The invocation of the Triton inference server needs awareness of the Domino Inference Server Proxy endpoint. This is configured in the Domino Model Endpoint as an environment variable [DOMINO_INFERENCE_PROXY]. The model developer configures the endpoint to the development Domino Inference Server Proxy and tests the endpoint by passing the model payload.

Once satisfied, the model developer asks the Domino user in the designated production deployer to deploy this model. This step requires the prod deployer to create the same folder structure in the production Triton inference server (a separate Domino dataset to which the model developers do not have access). The steps the production deployer will follow are similar to the ones mentioned in the previous article, where LLMs were deployed to Domino endpoints:

Use the registered model name and model version to fetch the mlflow-run-id
Use S3 bulk download (from an IRSA configured workspace) to download the model binaries and configurations
Copy those model files into an identical folder structure in the production dataset (aka production Triton inference server)

Restart the model endpoint after changing the [DOMINO_INFERENCE_PROXY] to point to the production instance of the inference server proxy endpoint

And now all requests for model inference will strike the production Triton inference server.

How to achieve cost savings with this design

Let us reiterate what is so compelling about this design. Triton allows you to load multiple models into the memory (CPU or GPU, depending on what is being used) of the compute being used for model serving.
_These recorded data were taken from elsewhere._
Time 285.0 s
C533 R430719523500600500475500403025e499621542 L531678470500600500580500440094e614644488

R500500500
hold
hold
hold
The Domino Model Endpoints are now mere proxies to the actual endpoints hosted in Triton inference servers. For models using expensive compute (GPU or large number of CPU’s for short bursts) it allows us to share these expensive compute nodes across multiple endpoints.
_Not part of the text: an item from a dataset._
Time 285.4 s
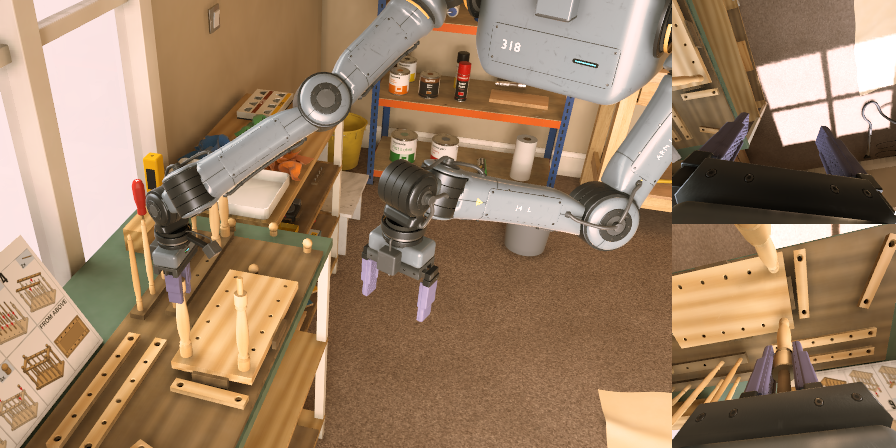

Compare that with the default where you have dedicated compute resources for each Domino endpoint. Endpoints are always running. Endpoints that are idle for large amounts of time, end up being wasteful from a cost perspective. This approach allows you to maximize the use of your compute nodes for model inference.

How to make scaling decisions for Triton inference servers

A Triton inference server will host models. For the sake of this discussion, let us only focus on the server whose loading policy is to pre-load all models in memory (GPU or CPU, depending on the model configuration). For the server that allows models to be loaded and unloaded on demand, the same discussion applies with minor modifications.

There are two types of scaling:

Horizontal scaling - We scale out if we need to load balance a model invocations to multiple GPUs or multiple GPU partitions. When GPU memory usage is moderate but GPU compute utilization approaches saturation, add more GPUs. This will cause Triton to load multiple model instances across available GPUs, enabling concurrent inference and distributing the load.
Vertical scaling - Vertical scaling is needed when a model needs more GPU resources (GPU memory) to execute. If GPU memory is saturated but compute utilization is moderate, you should upgrade to a GPU with more memory or assign the model to a larger MIG partition. Alternatively, you can add additional GPUs and redistribute model instances across the expanded pool.